書評
『耶律楚材 上 草原の夢』(集英社)
陰影に富んだ壮大な叙事詩
十三世紀はモンゴル帝国の時代だ。チンギス・ハンとその息子たちが、ユーラシア大陸のほぼ全域にその勢力をのばし、強烈な征服欲をほしいままにした。その徹底した略奪と殺戮(さつりく)は周辺地域の諸民族をふるえあがらせ、文明の行く末に不吉な暗雲をもたらした。その遊牧民族の凶暴なエネルギーの膨張をどのようにして食いとめ、秩序ある国家の鋳型に融けこましていくのか、――この困難な政治課題に応えるべく中国大陸の側から彗星のごとく登場してきた人物が、本書の主人公・耶律楚材(やりつそざい)である。
この政治的天才は、契丹(きったん 遼=りょう)の血を引く王族の出であった。その遼はやがて女真族の金に滅ぼされ、一族は父祖の代から金王朝に仕えていたが、かれの時代になってモンゴル軍が侵入してきた。

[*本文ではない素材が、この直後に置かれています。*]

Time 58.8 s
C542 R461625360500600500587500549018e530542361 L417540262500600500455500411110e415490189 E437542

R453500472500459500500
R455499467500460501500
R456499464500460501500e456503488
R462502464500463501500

耶律楚材のからだにはこうして遊牧民の血が流れていたが、その教養は漢族の儒教とインド伝来の仏教思想によって磨きあげられ、行政家としても朝野の与望を担うまでになっていた。その抜群の才能に目をつけ、自己の幕営にリクルートして宰相の地位につけたのが、外ならぬチンギス・ハンその人であった。
小説の舞台は、耶律楚材がモンゴルの中枢に招かれ沈着冷静な政策を実行に移すあたりから急転し、チンギス・ハンの死を経て金王朝が滅亡するまでの盛衰のドラマが息もつがせずに展開していく。

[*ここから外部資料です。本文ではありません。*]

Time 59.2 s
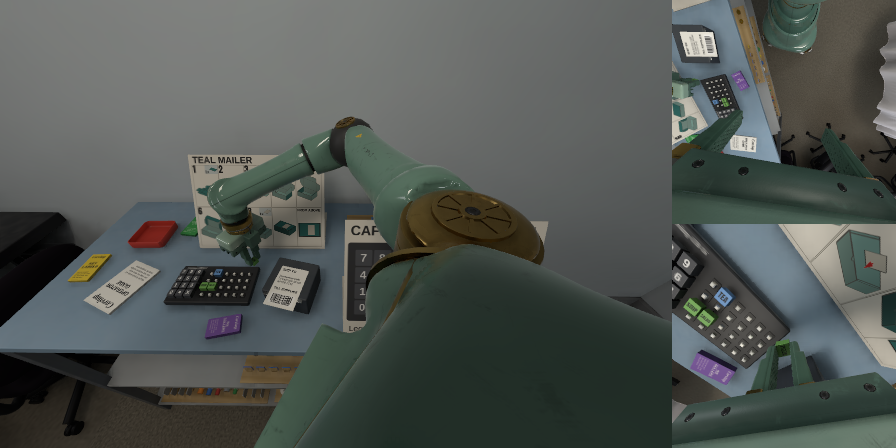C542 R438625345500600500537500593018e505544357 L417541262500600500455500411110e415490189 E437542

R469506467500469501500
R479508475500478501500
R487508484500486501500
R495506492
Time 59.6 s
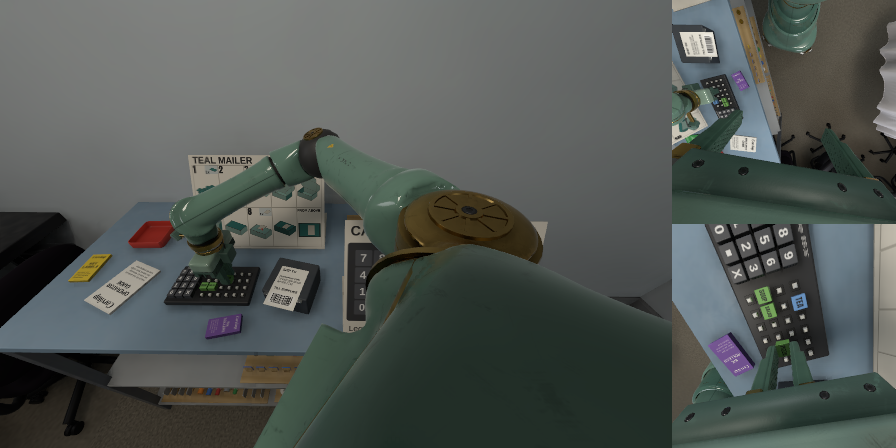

むろん作者の眼は、モンゴルの勢力が西域をこえてはるかイスラム圏やロシアにまで拡大し、新たな葛藤をつぎからつぎへと引きおこしていく起伏のプロセスをも見逃してはいない。チンギス・ハンの死後、後継者をめぐる権力闘争が克明にたどられ、その激浪にもまれながらしだいに孤独の淵に沈んでいく主人公の姿が陰影に富む筆致で描き出されている。
今日におけるわれわれの政治課題ともからめて、いろんな読み方を誘わずにはいない壮大な叙事詩の登場といってよいだろう。